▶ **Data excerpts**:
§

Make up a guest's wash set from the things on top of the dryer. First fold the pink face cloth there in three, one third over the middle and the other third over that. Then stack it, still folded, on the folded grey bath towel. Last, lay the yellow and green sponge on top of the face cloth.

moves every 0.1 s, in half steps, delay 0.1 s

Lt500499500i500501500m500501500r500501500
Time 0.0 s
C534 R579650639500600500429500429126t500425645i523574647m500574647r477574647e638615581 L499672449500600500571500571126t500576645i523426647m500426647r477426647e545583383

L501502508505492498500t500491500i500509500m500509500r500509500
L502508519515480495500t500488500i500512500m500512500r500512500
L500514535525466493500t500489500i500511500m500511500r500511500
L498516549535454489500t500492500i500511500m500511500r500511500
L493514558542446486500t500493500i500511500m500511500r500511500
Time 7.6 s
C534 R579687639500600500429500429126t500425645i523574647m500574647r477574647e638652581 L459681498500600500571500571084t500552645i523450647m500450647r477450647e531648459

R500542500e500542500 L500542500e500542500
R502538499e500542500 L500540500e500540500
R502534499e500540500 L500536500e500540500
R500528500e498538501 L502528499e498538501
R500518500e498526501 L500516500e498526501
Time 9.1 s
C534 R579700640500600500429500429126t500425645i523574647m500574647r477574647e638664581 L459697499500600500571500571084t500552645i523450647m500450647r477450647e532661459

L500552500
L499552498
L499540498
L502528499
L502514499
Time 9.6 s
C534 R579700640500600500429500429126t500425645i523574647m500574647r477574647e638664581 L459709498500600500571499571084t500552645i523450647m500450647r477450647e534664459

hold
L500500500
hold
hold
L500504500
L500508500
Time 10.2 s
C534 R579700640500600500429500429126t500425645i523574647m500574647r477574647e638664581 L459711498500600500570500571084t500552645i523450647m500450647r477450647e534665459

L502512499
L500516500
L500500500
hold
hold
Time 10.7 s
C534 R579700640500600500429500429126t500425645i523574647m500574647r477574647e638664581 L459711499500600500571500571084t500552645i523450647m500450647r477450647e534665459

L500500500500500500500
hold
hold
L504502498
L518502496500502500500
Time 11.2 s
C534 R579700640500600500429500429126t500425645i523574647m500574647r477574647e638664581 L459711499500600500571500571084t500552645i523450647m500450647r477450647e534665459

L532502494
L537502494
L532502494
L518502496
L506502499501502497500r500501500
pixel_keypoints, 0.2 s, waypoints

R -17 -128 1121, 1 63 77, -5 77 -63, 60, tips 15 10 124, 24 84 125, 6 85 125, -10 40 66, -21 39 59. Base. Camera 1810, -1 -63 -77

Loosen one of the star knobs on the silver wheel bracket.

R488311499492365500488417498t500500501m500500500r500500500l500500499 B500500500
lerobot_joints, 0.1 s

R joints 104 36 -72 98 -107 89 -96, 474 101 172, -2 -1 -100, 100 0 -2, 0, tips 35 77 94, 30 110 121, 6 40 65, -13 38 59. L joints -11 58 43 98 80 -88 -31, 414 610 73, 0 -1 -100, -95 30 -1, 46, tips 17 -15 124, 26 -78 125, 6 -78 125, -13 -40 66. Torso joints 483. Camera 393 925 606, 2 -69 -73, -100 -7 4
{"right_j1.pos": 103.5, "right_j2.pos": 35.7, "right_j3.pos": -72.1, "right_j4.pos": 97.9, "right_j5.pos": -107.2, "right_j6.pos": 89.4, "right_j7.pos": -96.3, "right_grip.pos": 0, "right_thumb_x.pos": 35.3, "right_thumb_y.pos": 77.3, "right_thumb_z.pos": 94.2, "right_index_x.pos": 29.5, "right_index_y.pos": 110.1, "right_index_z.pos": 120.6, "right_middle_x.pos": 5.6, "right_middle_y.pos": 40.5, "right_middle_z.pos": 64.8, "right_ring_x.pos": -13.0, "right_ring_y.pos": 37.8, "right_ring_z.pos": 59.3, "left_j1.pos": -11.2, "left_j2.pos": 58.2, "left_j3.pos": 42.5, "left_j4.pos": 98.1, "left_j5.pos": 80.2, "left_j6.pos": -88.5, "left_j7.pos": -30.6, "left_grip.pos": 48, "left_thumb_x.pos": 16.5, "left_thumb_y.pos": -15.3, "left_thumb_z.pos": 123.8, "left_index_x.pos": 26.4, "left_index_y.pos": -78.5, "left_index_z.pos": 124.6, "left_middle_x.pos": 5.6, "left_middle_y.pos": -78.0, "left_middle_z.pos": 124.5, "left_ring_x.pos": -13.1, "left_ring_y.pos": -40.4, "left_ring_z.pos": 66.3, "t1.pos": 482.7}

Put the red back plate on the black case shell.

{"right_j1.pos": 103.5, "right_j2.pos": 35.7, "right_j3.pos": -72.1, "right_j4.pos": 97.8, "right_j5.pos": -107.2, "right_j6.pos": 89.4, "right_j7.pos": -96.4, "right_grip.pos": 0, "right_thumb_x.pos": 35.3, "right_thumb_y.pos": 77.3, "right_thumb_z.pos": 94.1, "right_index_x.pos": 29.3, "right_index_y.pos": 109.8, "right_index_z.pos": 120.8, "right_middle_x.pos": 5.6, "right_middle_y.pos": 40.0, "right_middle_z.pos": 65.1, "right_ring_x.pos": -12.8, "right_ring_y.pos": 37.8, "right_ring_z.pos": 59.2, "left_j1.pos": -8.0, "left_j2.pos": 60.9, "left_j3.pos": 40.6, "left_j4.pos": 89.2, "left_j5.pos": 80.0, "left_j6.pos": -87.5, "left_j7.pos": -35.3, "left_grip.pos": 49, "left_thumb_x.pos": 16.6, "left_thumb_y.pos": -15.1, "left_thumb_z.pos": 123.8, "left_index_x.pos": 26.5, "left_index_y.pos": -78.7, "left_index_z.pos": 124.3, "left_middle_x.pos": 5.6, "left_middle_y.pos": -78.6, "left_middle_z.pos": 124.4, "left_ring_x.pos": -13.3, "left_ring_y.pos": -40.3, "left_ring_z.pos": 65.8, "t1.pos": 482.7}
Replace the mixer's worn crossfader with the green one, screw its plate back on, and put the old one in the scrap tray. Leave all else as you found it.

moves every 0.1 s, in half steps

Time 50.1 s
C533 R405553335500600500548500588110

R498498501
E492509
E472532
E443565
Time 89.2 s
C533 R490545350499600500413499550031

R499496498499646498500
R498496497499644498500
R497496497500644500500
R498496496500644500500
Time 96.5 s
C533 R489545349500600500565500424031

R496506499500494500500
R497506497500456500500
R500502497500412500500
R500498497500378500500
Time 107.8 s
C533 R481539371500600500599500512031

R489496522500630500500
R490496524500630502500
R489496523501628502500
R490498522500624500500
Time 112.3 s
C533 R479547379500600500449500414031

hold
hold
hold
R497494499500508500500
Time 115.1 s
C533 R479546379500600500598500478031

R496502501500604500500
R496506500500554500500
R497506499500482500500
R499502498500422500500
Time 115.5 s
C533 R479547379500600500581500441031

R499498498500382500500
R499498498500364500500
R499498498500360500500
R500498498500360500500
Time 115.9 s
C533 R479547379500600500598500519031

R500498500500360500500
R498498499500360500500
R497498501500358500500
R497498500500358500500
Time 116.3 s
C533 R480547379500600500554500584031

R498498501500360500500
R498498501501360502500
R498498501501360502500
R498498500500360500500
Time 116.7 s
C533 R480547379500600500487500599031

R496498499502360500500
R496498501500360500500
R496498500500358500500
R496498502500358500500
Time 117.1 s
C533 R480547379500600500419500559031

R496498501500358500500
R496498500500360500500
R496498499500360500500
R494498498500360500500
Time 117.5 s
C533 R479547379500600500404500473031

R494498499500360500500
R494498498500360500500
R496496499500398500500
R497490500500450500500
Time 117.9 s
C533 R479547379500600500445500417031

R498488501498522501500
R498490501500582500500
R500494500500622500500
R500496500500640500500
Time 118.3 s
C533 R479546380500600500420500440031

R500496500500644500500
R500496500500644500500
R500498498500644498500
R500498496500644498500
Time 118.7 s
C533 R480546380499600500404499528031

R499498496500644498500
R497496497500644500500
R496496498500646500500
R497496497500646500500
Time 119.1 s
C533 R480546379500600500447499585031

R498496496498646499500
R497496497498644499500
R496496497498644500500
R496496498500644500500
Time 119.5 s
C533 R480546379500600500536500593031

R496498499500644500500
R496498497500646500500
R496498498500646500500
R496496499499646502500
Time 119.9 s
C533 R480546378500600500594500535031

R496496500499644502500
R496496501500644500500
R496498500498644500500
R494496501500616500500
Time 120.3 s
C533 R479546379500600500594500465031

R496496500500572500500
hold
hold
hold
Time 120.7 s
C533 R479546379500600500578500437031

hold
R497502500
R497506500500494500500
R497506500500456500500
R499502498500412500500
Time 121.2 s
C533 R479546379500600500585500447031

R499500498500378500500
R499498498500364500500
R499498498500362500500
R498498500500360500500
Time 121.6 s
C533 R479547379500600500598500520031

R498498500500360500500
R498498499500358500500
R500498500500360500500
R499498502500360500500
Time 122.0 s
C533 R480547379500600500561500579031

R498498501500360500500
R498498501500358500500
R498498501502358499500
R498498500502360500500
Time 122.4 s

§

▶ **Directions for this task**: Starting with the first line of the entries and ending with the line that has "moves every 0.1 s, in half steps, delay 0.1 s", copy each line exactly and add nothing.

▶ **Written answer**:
Make up a guest's wash set from the things on top of the dryer. First fold the pink face cloth there in three, one third over the middle and the other third over that. Then stack it, still folded, on the folded grey bath towel. Last, lay the yellow and green sponge on top of the face cloth.

moves every 0.1 s, in half steps, delay 0.1 s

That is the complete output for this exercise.